景夜爵也不知道該說一些什麽,他以爲,沐晴天是因爲知道了他欺騙她的事情而對他冷漠。
她依舊沉默,讓他覺得十分煎熬。
半晌,景夜爵才開口:“對不起。”
沐晴天微微回神,迷茫的看着景夜爵,“什麽?”
“對于浩浩的事情,我知道我很卑鄙,你怨恨我是應該的。”景夜爵想着求沐晴天的原諒,面容苦澀。
沐晴天卻完全不明白他的意思,“浩浩,什麽事?”
景夜爵錯愕的看着她疑惑的表情,“司寒還沒有和你說?”
沐晴天更加困惑了,要說什麽?
正想着,那邊傳來景司寒的聲音:“哥,你去看看白芊芊吧。”
二人回頭,景司寒拿着沐晴天外套走過來,第一時間給沐晴天披在身上,随後才轉頭看景夜爵。
聞言,景夜爵下意識蹙眉:“她怎麽了?”
景司寒搖搖頭:“不清楚,跟我說了一堆莫名其妙的話,然後就哭着跑了。”
小姑娘的路數他完全搞不明白了。
景夜爵從長椅上面站起來,那個小丫頭又搞什麽幺蛾子了?
不過,他還是站了起來,“我去找找看。

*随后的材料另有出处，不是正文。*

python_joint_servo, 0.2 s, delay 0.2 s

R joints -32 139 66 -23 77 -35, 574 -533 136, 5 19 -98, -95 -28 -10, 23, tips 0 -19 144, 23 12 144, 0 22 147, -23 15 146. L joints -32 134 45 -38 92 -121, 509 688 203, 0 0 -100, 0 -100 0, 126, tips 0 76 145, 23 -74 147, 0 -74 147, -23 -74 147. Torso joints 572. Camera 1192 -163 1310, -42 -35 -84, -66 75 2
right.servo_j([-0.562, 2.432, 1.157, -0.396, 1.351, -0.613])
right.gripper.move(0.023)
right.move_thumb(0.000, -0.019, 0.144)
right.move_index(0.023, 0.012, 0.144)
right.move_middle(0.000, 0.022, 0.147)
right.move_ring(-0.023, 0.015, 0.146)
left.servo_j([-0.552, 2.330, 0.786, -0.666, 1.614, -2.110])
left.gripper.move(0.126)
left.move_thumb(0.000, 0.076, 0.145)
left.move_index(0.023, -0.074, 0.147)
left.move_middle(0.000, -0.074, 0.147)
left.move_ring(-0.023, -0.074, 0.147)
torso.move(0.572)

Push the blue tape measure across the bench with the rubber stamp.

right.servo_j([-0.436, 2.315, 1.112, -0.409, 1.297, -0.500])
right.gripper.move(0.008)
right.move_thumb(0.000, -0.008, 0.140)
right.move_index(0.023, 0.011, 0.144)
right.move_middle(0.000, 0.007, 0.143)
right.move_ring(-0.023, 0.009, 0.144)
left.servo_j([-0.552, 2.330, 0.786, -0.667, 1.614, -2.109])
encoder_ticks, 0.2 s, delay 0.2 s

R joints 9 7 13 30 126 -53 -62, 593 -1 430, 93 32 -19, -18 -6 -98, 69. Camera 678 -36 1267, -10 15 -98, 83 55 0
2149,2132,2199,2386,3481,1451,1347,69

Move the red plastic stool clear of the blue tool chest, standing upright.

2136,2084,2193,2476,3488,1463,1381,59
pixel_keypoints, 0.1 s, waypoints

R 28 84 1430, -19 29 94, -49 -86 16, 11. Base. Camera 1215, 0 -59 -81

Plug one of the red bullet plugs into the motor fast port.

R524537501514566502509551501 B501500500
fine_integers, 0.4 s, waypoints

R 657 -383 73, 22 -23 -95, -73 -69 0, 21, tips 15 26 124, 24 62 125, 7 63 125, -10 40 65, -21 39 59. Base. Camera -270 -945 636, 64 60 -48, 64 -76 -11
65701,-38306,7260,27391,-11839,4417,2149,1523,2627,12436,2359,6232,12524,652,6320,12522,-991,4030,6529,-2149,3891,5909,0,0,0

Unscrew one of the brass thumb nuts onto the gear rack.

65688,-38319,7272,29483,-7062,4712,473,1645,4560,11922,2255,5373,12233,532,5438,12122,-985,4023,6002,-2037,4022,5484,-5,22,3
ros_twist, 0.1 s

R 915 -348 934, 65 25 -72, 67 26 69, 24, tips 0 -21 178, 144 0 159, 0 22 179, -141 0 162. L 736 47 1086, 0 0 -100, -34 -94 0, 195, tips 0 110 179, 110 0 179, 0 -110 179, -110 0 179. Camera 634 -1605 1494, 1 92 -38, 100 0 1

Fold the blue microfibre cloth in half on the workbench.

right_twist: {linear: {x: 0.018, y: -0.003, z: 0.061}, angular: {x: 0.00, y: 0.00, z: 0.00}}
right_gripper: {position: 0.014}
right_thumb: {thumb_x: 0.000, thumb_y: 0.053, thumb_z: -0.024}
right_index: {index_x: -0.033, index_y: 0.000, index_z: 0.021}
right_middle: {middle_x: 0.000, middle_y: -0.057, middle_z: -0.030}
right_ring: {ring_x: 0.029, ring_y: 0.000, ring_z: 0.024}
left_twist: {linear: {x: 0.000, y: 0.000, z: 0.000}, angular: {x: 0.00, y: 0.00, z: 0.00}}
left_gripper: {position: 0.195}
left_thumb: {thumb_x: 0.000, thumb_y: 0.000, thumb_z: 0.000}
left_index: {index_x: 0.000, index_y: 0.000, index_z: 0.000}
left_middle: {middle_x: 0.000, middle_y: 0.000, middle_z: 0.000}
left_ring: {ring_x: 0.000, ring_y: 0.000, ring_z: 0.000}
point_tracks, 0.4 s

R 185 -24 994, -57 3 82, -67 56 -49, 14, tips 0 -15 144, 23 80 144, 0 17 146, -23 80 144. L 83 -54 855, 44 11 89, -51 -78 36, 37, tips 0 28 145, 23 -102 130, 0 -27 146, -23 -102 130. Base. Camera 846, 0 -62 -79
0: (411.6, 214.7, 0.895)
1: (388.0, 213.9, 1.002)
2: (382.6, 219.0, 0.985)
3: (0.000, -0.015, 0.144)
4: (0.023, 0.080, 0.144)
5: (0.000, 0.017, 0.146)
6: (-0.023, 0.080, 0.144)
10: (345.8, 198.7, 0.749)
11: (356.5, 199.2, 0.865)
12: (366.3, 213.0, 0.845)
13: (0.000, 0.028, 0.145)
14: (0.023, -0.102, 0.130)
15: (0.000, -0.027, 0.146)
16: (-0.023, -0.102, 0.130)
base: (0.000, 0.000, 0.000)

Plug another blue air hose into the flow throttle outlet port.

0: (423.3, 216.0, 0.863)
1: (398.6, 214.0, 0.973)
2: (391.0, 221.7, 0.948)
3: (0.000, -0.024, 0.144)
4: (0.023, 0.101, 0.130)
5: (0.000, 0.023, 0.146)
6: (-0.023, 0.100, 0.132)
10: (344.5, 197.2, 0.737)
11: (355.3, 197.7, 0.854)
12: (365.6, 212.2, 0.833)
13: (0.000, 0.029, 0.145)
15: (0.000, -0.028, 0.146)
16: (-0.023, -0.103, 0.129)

”
景司寒點頭,景夜爵很快就離開。
沐晴天看了看景夜爵的背影,“大哥好像,對白芊芊挺特别的。”
景司寒回頭,眸色複雜:“有嗎?”
“榆木腦袋。”沐晴天瞥了一眼景司寒,懶懶的說了一句,随即不理會他了。
景司寒沒反駁,一言不發的握住了她冰涼的小手:“很冷,回去吧。”
“不用你管,我自己坐一會。”沐晴天低頭看地面枯黃落葉,語氣很冷漠。
“風大,一會會生病。”景司寒看着她,一字一句。
“哦。”沐晴天依舊冷冷淡淡。
景司寒這回沒有再順着她,直接站起身,彎腰把她給抱起來,沐晴天吓了一跳,“景司寒!”
景司寒面無表情的往前面走,“别拿自己身體開玩笑,别的你怎麽樣都可以。”
他語氣略微生硬,沐晴天又氣又惱,重重的拍了拍他肩膀,但是他不痛不癢,她奮力掙紮,他抱着她的手抖都沒有抖一下,穩如泰山。
沐晴天最後隻能放棄了,她根本鬥不過這個混蛋。
說不定,他真的會強行讓她打掉孩子去手術,這個男人是可以做的出那種事情的。
她,該怎麽辦?
……
另外一邊,景夜爵給白芊芊打電話,但是一直打不通。
白芊芊完全不接他的電話,也不知道她究竟跑到哪裏去了,她對A市根本不熟悉,亂跑什麽?
無奈,他隻能打開定位,去搜尋白芊芊的位置。
夜幕初臨,霓虹燈籠罩着整個城市,放肆的夜生活才剛剛開始。
白芊芊走了一天,最終,來到了一家酒吧門口,看着門口進進兒出出的人們,好像在這種地方一切煩惱都能夠忘記似的。
在門口駐足一會,她便朝着裏面走了進去。
從小家裏管的很嚴,她從來沒有來這種地方玩過,一直都是規規矩矩的讀書,學習,背各種醫書,還是第一次來這種地方玩。
大刀闊斧的點了最烈的酒,一杯下肚,火兒辣辣的,灼心灼胃。
她表情皺成一團,太烈了,比草藥都難喝,可是,喝進肚子裏,卻又莫名的爽快。
像是有瘾似的,臉頰很快就飄起紅霞。
她喝着酒,眼淚啪兒啪的掉,止不住的委屈,止不住的難過,酒勁上來了,眼淚更加的湧起,眼眶紅紅,梨花帶雨,可愛的臉讓人心疼的緊。
不遠處,兩個男人盯着白芊芊,眼睛冒着光。
這麽正的妞,看樣子,明顯就是第一次來這種地方。
兩個人對視一眼,笑得邪惡,然後相伴上前,一左一右的站在了白芊芊的身邊。
“小姑娘,怎麽一個人喝酒?哭成這樣,是不是遇到麻煩事了?說出來,哥哥幫你解決啊。”其中一個人一手搭在白芊芊的肩膀,目光放肆的在她身上掃視。
長相可愛,但是身材卻很好,他們今晚運氣還挺好!
白芊芊抓着酒瓶,茫然的看了看兩個男人,然後揮了揮手,口齒不清的道:“你們,起開。”